Here we are loading the table with 2000 values. As you can see, items are added using the put method and retrieved using the get method.

//add item tho hashtable
hashTable.put(0, "hello");

// retrieve item from hashtable
String sRetrieved = hashTable.get(0);

Hashtable Methods in Java

In addition, you have several more methods that you can look up in the Java documentation. The most important is probably the ability to get the size of the hashmap, checking whether the hashmap already contains a value, and deleting items.

//checking the size of the hashtable
System.out.println(hashTable.size());

//checking whether the hashtable contains 0
System.out.println(hashTable.contains(0));

//remove an item from the hashtable
hashTable.remove(0);

Hashtable with Initial Capacity and Loading Factor

In the previous example, we created the hashtable without any additional arguments. The hashtable doubles its capacity of buckets as soon as a certain threshold known as the loading factor is exceeded.

You can help Java execute the code more efficiently by specifying the initial capacity as well as the loading factor. Otherwise, Java doesn’t know how big we intend the table to be, so it has to resize dynamically. Under the hood, Java performs a resize by doubling the capacity. This involves rehashing and rebuilding the data structures to make space for new hash locations. As you can imagine, this is a time-consuming operation.
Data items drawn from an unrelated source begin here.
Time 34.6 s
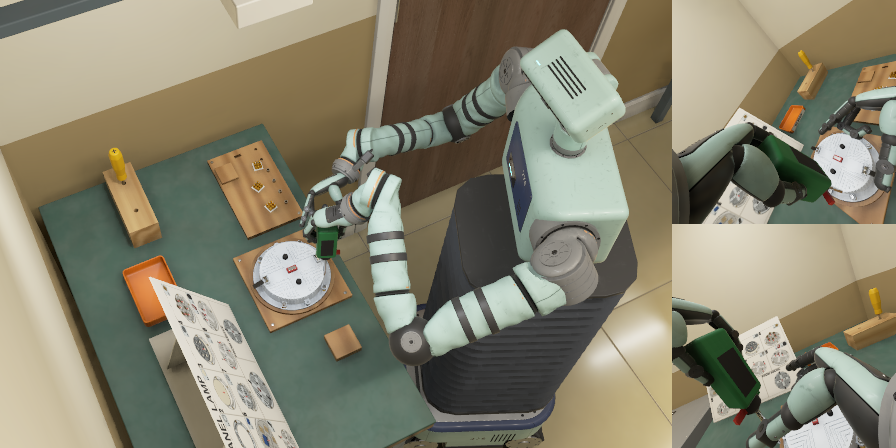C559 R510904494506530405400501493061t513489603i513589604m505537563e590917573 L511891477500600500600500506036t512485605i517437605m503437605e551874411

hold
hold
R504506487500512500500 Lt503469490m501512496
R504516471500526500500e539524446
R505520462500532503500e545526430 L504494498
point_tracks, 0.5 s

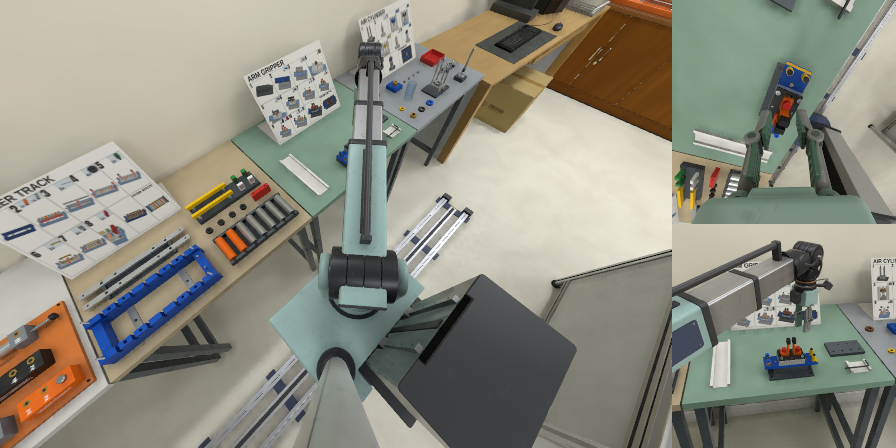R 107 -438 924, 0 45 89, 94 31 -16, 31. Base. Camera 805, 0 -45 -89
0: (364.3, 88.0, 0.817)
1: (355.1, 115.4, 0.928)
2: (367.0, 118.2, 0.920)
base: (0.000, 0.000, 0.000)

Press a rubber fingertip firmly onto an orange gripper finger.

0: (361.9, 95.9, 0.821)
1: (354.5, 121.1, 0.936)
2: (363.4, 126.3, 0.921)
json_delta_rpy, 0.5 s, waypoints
If you know the approximate number of buckets that your hashtable will contain, you can tell Java the initial capacity and beyond which threshold it should double the capacity.

int initialCapacity = 10;
Float loadFactor = 0.5f;
Hashtable<Integer, String> hashTable = new Hashtable<Integer, String>(10, loadFactor);

Hashmap in Java

The hashmap is similar to the hashtable with a few minor differences. First of all, the hashmap is non-synchronized. This implies, that more than one thread can use the class at the same time entailing the risk of threading issues. As a consequence of being non-synchronized, the hashmap is faster. Since Java 5, there is a thread-safe ConcurrentHashMap, which is more performant and scalable than hashtable.

Next, you can use one null key and several null values in a hashmap which is not possible in a hashtable.
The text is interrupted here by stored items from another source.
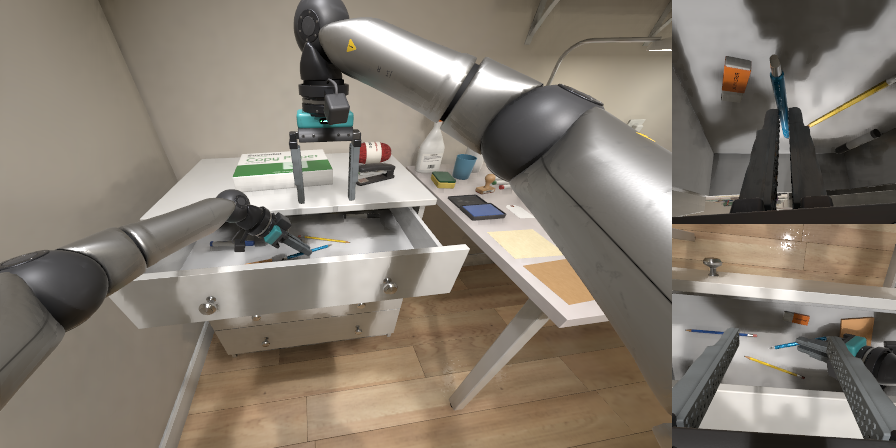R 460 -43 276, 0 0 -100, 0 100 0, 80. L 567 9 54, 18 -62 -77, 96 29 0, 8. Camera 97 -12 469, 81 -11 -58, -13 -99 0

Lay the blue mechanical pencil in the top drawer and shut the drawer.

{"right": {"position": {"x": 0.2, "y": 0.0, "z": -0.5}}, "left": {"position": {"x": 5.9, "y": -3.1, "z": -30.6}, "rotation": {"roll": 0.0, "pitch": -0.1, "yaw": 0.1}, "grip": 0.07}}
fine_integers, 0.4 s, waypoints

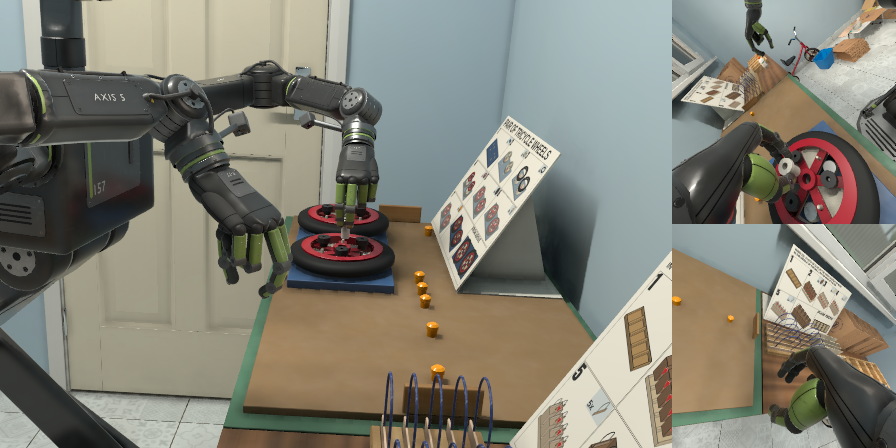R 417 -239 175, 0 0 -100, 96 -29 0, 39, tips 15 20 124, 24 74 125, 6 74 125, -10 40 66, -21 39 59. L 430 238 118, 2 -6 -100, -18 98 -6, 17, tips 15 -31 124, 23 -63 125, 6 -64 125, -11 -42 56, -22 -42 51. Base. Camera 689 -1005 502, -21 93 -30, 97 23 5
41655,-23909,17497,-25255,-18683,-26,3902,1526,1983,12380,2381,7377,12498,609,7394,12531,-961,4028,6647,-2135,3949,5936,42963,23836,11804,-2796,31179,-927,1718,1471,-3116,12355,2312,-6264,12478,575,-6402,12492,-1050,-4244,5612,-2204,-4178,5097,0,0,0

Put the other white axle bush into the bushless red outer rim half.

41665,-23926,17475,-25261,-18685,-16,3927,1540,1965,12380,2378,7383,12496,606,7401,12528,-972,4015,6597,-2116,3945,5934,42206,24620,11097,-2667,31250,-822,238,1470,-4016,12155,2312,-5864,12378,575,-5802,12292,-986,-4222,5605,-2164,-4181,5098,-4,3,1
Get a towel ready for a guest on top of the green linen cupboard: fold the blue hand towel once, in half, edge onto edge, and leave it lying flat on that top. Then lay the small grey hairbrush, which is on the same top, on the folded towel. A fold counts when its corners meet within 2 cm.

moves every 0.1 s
The ordering of items in a hashmap is not guaranteed.

As a general guideline, use a hashmap when you are in a single-threaded environment, and the ordering of items does not matter. Use a hashtable or a concurrent hashmap when multiple threads are accessing the data structure.

Creating a Hashmap in Java

The hashmap has almost the same interface and functionality as the hashtable. It is created in the same way.

HashMap<Integer, String> hashMap = new HashMap<>();

To make execution more efficient, you can also specify the initial capacity of the hashmap as well as the loading factor.

int initialCapacity = 10;
Float loadFactor = 0.5f;

HashMap<Integer, String> hashMap = new HashMap<>(initialCapacity, loadFactor);

Once the number indicated by the loading factor is reached, the current capacity of the hashmap doubles. For example with an initial capacity of 10, and a loading factor of 0.5, the hashmap’s size would double once the number of items reaches 5.

Adding and Retrieving Values

You can add an item using the put method, and retrieve it using the get method with the appropriate key.

HashMap<Integer, String> hashMap = new HashMap<>(initialCapacity, loadFactor);

//adding an item
hashMap.put(1, "hello");
//retrieving an item
String item = hashMap.get(1);
System.out.println(item);

HashMap Methods in Java

For a full breakdown of the method available on the hashmap, refer to the Java documentation. Here we’ll just go through some of the more important ones such as retrieving the current size, checking for keys and values, and removing items.

//checking the size of the hashmap
System.out.println(hashMap.size());

//checking whether the hashmap contains the value hello
System.out.println(hashMap.containsValue("hello"));

System.out.println(hashMap.containsKey(1));

//remove an item from the hashmap
hashMap.remove(0);

In a hashmap, there is no generic “contains” method. Rather, you check specifically for a certain key or value.